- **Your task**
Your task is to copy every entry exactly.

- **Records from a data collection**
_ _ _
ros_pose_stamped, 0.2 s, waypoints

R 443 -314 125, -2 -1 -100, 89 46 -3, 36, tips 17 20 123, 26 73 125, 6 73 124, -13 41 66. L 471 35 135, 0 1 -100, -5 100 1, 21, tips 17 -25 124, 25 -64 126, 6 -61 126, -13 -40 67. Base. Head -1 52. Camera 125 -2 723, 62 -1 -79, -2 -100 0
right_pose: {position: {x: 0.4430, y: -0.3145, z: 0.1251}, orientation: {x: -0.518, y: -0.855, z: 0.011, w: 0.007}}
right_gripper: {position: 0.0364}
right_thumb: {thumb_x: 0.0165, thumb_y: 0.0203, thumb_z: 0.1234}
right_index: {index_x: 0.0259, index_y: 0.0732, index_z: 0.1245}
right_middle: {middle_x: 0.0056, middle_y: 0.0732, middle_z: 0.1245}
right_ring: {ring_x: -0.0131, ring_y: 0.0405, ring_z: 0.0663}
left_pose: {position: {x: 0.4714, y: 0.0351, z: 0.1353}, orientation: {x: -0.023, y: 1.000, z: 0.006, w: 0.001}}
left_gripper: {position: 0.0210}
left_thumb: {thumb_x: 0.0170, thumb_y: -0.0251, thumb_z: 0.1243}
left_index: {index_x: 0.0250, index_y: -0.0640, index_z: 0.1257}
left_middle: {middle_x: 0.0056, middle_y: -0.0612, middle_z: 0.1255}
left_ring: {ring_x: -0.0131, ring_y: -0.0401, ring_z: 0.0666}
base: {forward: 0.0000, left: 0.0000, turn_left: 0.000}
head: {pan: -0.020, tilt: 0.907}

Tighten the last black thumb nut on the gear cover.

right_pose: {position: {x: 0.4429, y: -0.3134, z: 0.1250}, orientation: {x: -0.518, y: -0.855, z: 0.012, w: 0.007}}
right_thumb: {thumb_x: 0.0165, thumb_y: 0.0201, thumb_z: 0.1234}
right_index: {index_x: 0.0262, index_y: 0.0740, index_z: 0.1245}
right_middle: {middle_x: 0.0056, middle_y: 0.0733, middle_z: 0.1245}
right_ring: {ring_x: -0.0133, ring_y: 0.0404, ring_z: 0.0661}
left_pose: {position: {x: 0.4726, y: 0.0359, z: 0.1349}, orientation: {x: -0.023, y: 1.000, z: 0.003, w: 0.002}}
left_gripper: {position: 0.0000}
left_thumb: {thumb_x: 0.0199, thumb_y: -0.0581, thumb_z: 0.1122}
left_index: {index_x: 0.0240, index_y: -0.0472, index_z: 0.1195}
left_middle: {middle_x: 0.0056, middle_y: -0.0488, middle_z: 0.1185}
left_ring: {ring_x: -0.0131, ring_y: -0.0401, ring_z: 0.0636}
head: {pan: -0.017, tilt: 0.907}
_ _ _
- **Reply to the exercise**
ros_pose_stamped, 0.2 s, waypoints

R 443 -314 125, -2 -1 -100, 89 46 -3, 36, tips 17 20 123, 26 73 125, 6 73 124, -13 41 66. L 471 35 135, 0 1 -100, -5 100 1, 21, tips 17 -25 124, 25 -64 126, 6 -61 126, -13 -40 67. Base. Head -1 52. Camera 125 -2 723, 62 -1 -79, -2 -100 0
right_pose: {position: {x: 0.4430, y: -0.3145, z: 0.1251}, orientation: {x: -0.518, y: -0.855, z: 0.011, w: 0.007}}
right_gripper: {position: 0.0364}
right_thumb: {thumb_x: 0.0165, thumb_y: 0.0203, thumb_z: 0.1234}
right_index: {index_x: 0.0259, index_y: 0.0732, index_z: 0.1245}
right_middle: {middle_x: 0.0056, middle_y: 0.0732, middle_z: 0.1245}
right_ring: {ring_x: -0.0131, ring_y: 0.0405, ring_z: 0.0663}
left_pose: {position: {x: 0.4714, y: 0.0351, z: 0.1353}, orientation: {x: -0.023, y: 1.000, z: 0.006, w: 0.001}}
left_gripper: {position: 0.0210}
left_thumb: {thumb_x: 0.0170, thumb_y: -0.0251, thumb_z: 0.1243}
left_index: {index_x: 0.0250, index_y: -0.0640, index_z: 0.1257}
left_middle: {middle_x: 0.0056, middle_y: -0.0612, middle_z: 0.1255}
left_ring: {ring_x: -0.0131, ring_y: -0.0401, ring_z: 0.0666}
base: {forward: 0.0000, left: 0.0000, turn_left: 0.000}
head: {pan: -0.020, tilt: 0.907}

Tighten the last black thumb nut on the gear cover.

right_pose: {position: {x: 0.4429, y: -0.3134, z: 0.1250}, orientation: {x: -0.518, y: -0.855, z: 0.012, w: 0.007}}
right_thumb: {thumb_x: 0.0165, thumb_y: 0.0201, thumb_z: 0.1234}
right_index: {index_x: 0.0262, index_y: 0.0740, index_z: 0.1245}
right_middle: {middle_x: 0.0056, middle_y: 0.0733, middle_z: 0.1245}
right_ring: {ring_x: -0.0133, ring_y: 0.0404, ring_z: 0.0661}
left_pose: {position: {x: 0.4726, y: 0.0359, z: 0.1349}, orientation: {x: -0.023, y: 1.000, z: 0.003, w: 0.002}}
left_gripper: {position: 0.0000}
left_thumb: {thumb_x: 0.0199, thumb_y: -0.0581, thumb_z: 0.1122}
left_index: {index_x: 0.0240, index_y: -0.0472, index_z: 0.1195}
left_middle: {middle_x: 0.0056, middle_y: -0.0488, middle_z: 0.1185}
left_ring: {ring_x: -0.0131, ring_y: -0.0401, ring_z: 0.0636}
head: {pan: -0.017, tilt: 0.907}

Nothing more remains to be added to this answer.